For single-shot ptychography, a coherent monochromatic plane wave illuminates a square array of N×N pinholes positioned at the input face of a 4f system (Fig. 1a). The object and CCD are located at distance d≠0 before the Fourier plane and at the output plane of the 4f system, respectively. Lens L2 transfers the field after the object to k-space domain at the CCD plane. The detected intensity pattern consists of clearly distinguished N2 diffraction patterns, where each pattern can be associated with a beam illuminating the object at a specific given spot. Figure 1 presents experimental single-shot ptychography. The spatially coherent light illuminates an N2=49 square array pinholes. The measured intensity pattern is displayed in Fig. 1c. Figures 1d and 1e show our single-shot ptychographically reconstructed amplitude and phase,
respectively, using ePIE algorithm [1].

Figure 1: Experimental single-shot ptychography (a) schematic of single-shot ptychographic microscope with ray tracing. (b) Image of the object measured by conventional microscope with x10 magnification. (c) Measured diffraction pattern. Ptychographic reconstruction of the amplitude (d) and phase (e) from the measured diffraction pattern.

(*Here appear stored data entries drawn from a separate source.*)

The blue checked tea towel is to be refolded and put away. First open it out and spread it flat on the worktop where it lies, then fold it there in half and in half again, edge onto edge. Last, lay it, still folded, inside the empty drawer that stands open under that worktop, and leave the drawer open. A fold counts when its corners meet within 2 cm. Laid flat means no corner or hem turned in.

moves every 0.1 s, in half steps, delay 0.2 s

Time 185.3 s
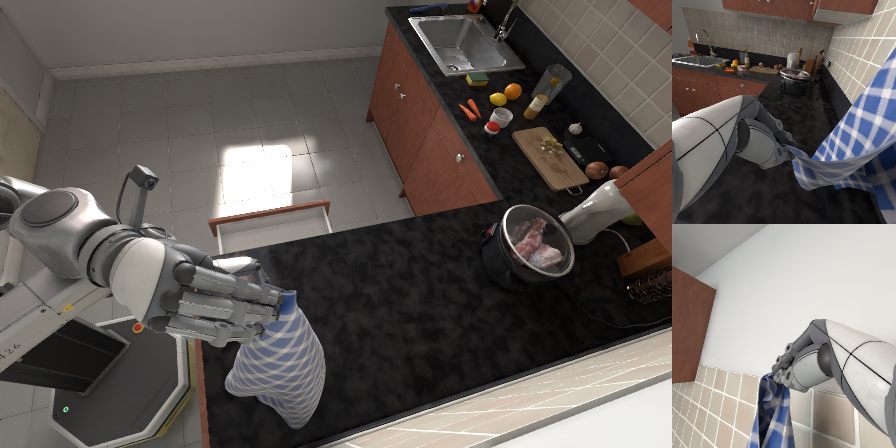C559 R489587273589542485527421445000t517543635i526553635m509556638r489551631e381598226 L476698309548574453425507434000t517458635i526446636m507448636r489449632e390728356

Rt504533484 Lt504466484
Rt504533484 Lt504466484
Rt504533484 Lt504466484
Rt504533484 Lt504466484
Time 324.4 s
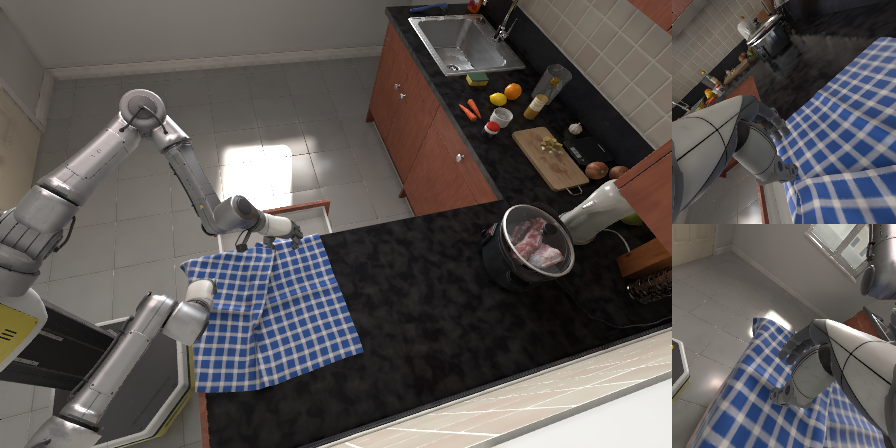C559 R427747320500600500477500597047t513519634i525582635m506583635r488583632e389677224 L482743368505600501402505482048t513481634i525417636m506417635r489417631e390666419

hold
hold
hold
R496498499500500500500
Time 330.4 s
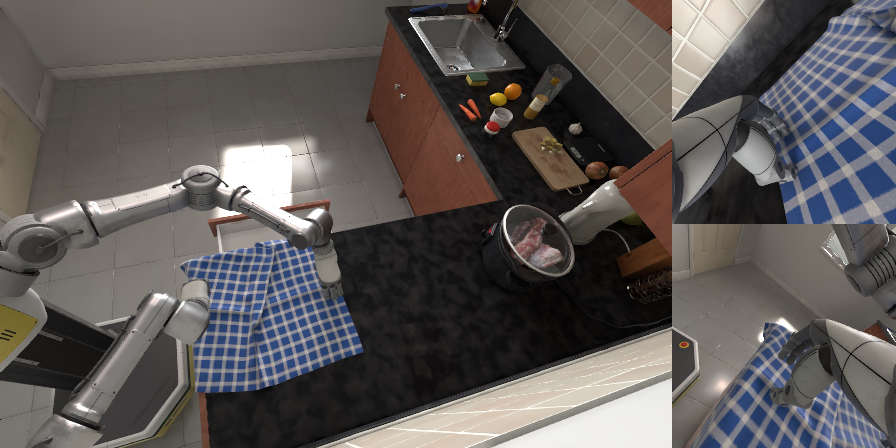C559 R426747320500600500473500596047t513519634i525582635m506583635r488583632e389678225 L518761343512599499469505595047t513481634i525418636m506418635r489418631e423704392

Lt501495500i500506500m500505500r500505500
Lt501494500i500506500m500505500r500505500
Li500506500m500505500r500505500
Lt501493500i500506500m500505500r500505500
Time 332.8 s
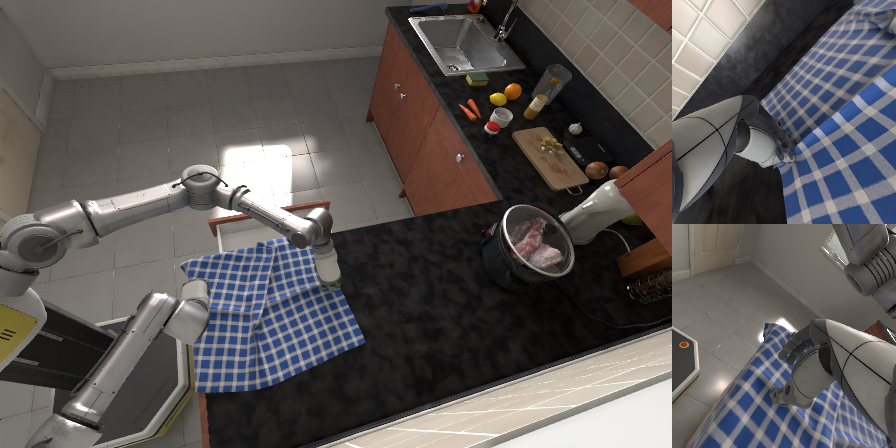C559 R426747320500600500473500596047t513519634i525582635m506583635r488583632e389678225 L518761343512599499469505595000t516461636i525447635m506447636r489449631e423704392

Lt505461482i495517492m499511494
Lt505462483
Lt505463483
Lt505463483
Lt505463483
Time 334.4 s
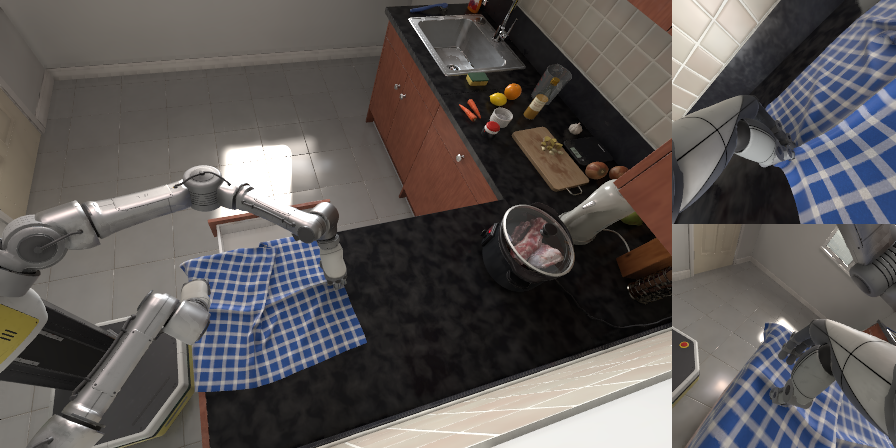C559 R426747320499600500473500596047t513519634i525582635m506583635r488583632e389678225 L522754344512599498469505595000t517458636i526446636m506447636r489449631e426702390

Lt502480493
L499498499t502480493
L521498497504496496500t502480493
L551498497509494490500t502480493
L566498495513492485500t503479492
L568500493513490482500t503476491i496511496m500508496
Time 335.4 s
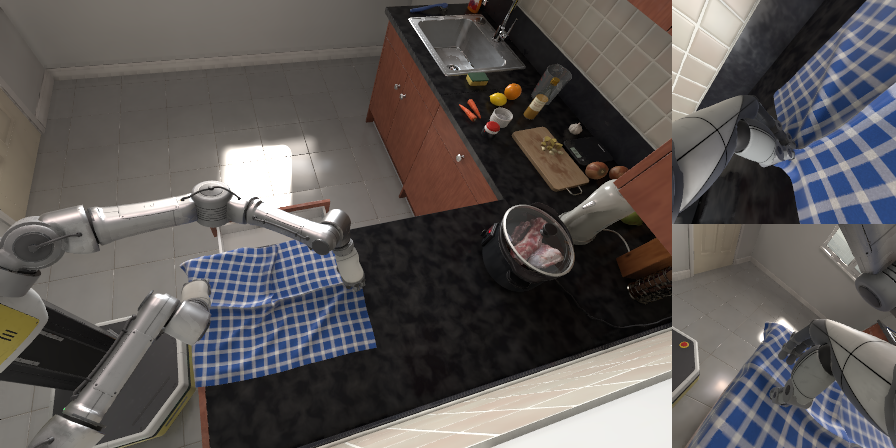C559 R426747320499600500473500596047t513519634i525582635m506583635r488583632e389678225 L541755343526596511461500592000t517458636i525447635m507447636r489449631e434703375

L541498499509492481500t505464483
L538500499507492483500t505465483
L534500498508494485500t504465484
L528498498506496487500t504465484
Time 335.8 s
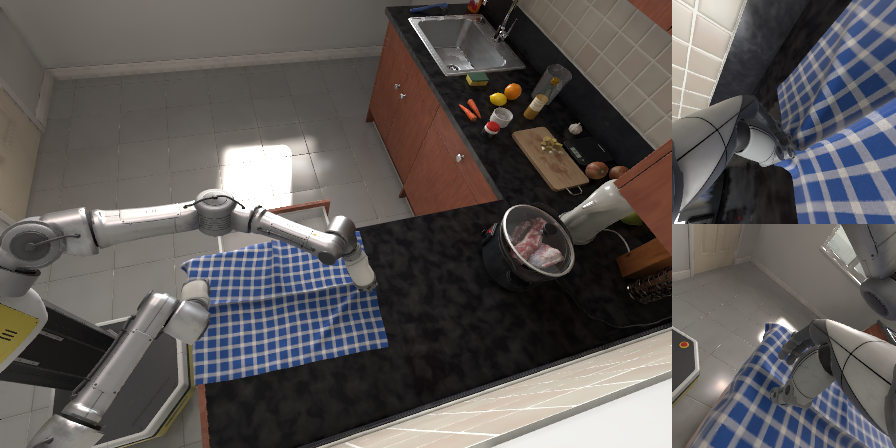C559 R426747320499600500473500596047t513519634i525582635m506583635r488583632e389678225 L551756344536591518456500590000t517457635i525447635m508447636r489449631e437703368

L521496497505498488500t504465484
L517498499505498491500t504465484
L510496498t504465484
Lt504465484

Next, we move to subwavelength ptychography by employing sparsity, i.e. prior information that the image can be represented compactly in a known physical or mathematical basis. Previously, we demonstrated experimentally sparsity-based sub-wavelength CDI of relatively simple objects [2]. Implementation of the same approach in ptychography yields sub-wavelength resolution of “real world” objects because the number of measurements in ptychography is much larger than the number of degrees of freedom of the sought image. Figure 2 presents a numerical example. Figure 2b shows the diffraction limited ptychographic reconstruction while the sparsity-based reconstruction, that searches for the best estimate of the object that is consistent with the set of measurements and is sparse in known mathematical basis, is shown in Fig. 2c. Figure 2d shows a lineout of the original image, its diffraction limited image and the sparsity-based reconstruction. Clearly, the sparsity-based reconstruction yields subwavelength resolution.

Figure 2: Numerical demonstration of Sparsity-based subwavelength ptychography. (a) Original object (bio-image). (b) Ordinary (diffraction limited) reconstruction. (c) Sparsity-based reconstruction. (d) Line out that corresponds to black vertical line in (a), (b) and (c).


[1] Maiden et al., Ultramicros. 109, 1256-1262 (2009).

[2] Szameit et al., Nat. Mat. 11, 455 (2012).